Feste Wechselkurse und/oder eine Gemeinschaftswährung ist da kontraproduktiv.
Und es kommt immer...irgendwann ... mal zum (Auf) Bruch.
Mit entsprechend dramatischeren Folgen und Auswirkungen als wenn so etwas fliessend geschieht.

Weder die Ecu-Währungsschlange, noch gegenseitige vertragliche Bindungen der Zentralbanken
zu Bandbreiten, konnten dieses verhindern. Werden sie auch nie. Allenfalls verzögern.

mfg
Man dient für Lohn und liebt sich für Geschenke
Benutzeravatar
Orbiter1
Beiträge: 9111
Registriert: Fr 23. Feb 2018, 13:25

Re: Ist der Euro eine Fehlgeburt oder ein Erfolgsmodell?

Beitrag von Orbiter1 »

Interessant an was die EZB-Präsidentin Lagarde erinnern muß.

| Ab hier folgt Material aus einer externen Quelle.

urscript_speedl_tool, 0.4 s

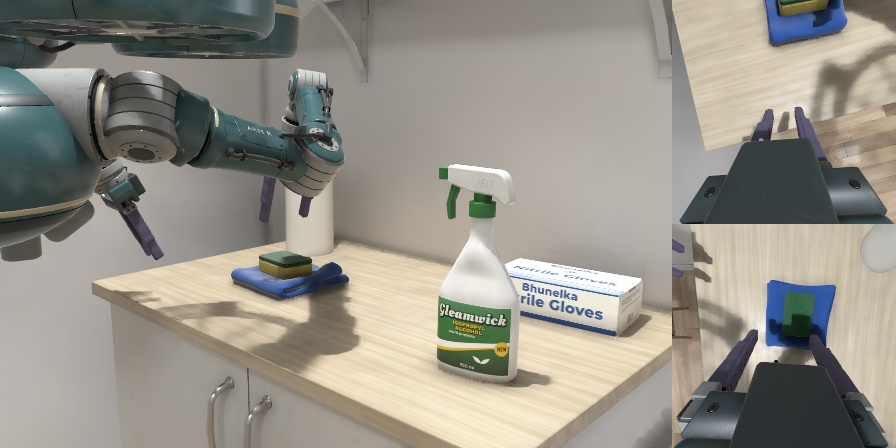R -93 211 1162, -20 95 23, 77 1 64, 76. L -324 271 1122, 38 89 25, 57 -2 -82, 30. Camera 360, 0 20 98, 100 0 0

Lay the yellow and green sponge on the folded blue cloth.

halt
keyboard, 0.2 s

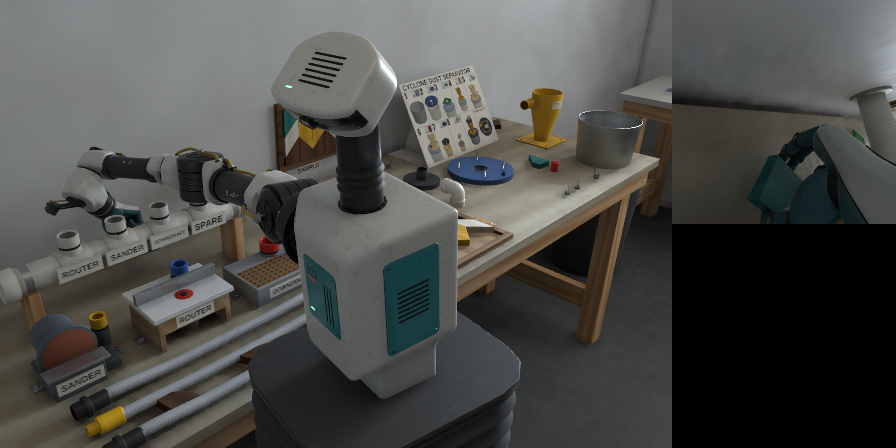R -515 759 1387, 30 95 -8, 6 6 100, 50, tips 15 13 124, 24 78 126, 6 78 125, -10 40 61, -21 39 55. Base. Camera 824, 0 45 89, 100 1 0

"EZB-Präsidentin Christine Lagarde wiederholte, dass Staatsschulden zurückgezahlt werden müssen. „Wenn die nächste Krise voranschreitet, werden wir ansonsten wieder über dasselbe Thema sprechen und die nächste Generation von Politikern wird uns sagen, dass „die Schulden noch zurückgezahlt werden müssen". / Quelle: https://news.guidants.com

Hätte ich ihr gar nicht zugetraut. Inzwischen hat ja kaum noch jemand Probleme mit immer höheren Staatsschulden.
Benutzeravatar
H2O
Moderator
Beiträge: 47331
Registriert: So 13. Sep 2015, 13:49
Wohnort: Zachodniopomorze

Re: Ist der Euro eine Fehlgeburt oder ein Erfolgsmodell?

Beitrag von H2O »

Wenn sie da die EU auf gutem Wege sehen, aber die immer extremeren Schieflagen, die immer größeren Rettungsmaßnahmen und die zunehmenden Vertragsbrüche nicht wahrhaben wollen, ist das ein schwerer Fall von Faktenleugnung.
Sehe ich so, daß mit den Jahren immer mehr Schieflagen und Vertragsbrüche zu beklagen sein werden. Die Jahre vergehen, und die Vorgänge werden nicht vergessen und neue kommen dazu. Die Zeit arbeitet für Sie ;) . Dennoch kommt die EU voran. Und niemand spekuliert gegen den Euro und niemand makelt mit Währungsersatz. Ich kenne solche Geschäfte noch... Und ich weiß, wie das ist, wenn ein Land nicht im Euro ist. Gut, daß wir Deutschen die EU und den Euro haben.